Buddhists Put Compassion in Action in NYC
We’ve all heard about the refugee crisis. We’ve seen their images on the news or read about them in the newspaper. But how much do we really know about the daily struggles faced by the Syrian refugees? What is life like for them once they do find their way to a camp? The word ‘camp’ connotes the KOA experience we may have had in our childhood, or perhaps camping with a scouting group. These personal references, however, do not reflect the reality on the ground.
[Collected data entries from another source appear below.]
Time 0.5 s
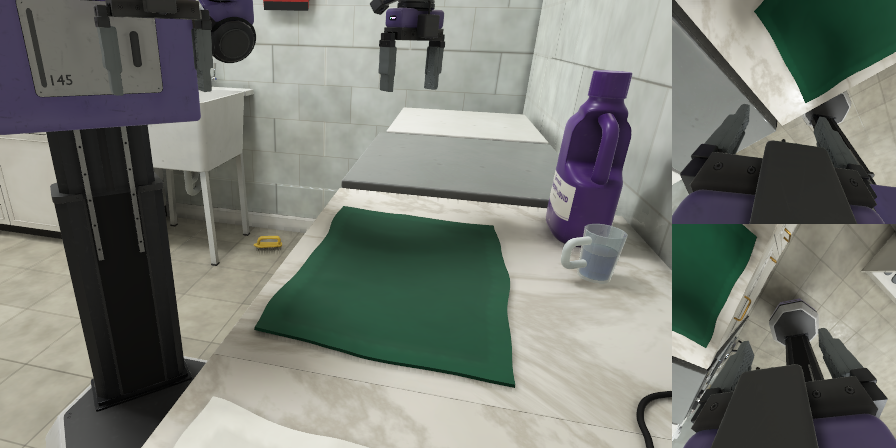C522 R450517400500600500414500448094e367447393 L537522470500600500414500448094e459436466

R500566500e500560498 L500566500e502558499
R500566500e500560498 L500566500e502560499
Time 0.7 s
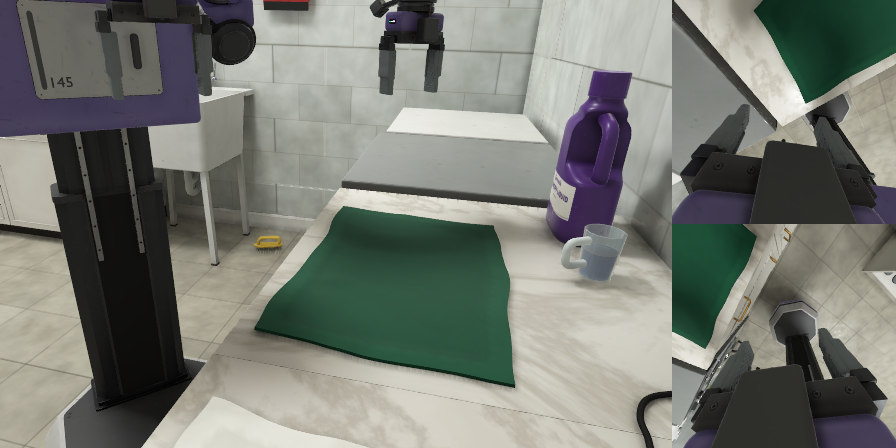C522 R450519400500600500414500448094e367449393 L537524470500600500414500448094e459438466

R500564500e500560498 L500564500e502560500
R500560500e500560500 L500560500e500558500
Empathy: Putting Ourselves in Another’s Place
Imagine being forced to leave everyone and everything you’ve ever known. Then imagine traveling to an uncertain future in anunknown land. Most of us can’t conceive of uprooting ourselves from the comfort of our lives. For thousands of Syrian refugees, life was neither comfortable nor sustainable in their native Syria. As many refugee camps became inundated, facilities providing water and sanitation were quickly overburdened. Imagine trying to live without a toothbrush, toilet paper, feminine hygiene products, or hand soap for a day? For many refugees, living every day without these basic necessities is a way of life. Most of us would find living without these items unacceptable. In fact, lack of basic hygiene products among refugees can lead to dermatological problems, infections and disease.
On Sunday, June 26th of 2016, members of Compassion NYC put compassion in action and joined Heart to Heart International and the Multifaith Alliance for Syrian refugees at the 69th Regiment Armory in New York City to assemble emergency hygiene kits for Syrian refugees. These kit contained items necessary for basic hygiene, such as shampoo, underwear, soap and small washbasins, which can help prevent the spread of disease. We also assembled kits designed to meet the specific needs of women and girls. They are an especially vulnerable population during times of crisis.
“I want to do more actions like this,” said Jerry Gerber, of New York Insight. “It’s worthwhile, and I know I’m helping people.” He echoed the sentiments of close to 1,000 people who came together to assemble 7,500 kits. Heart to Heart sent the kits to Turkey for distribution to various refugee camps. We found it touching to reflect that “this kit, which I now hold in my hands, will soon be in the hands of someone else across the world. In that way, we will have connected.” When we put compassion with action, we truly can change the world.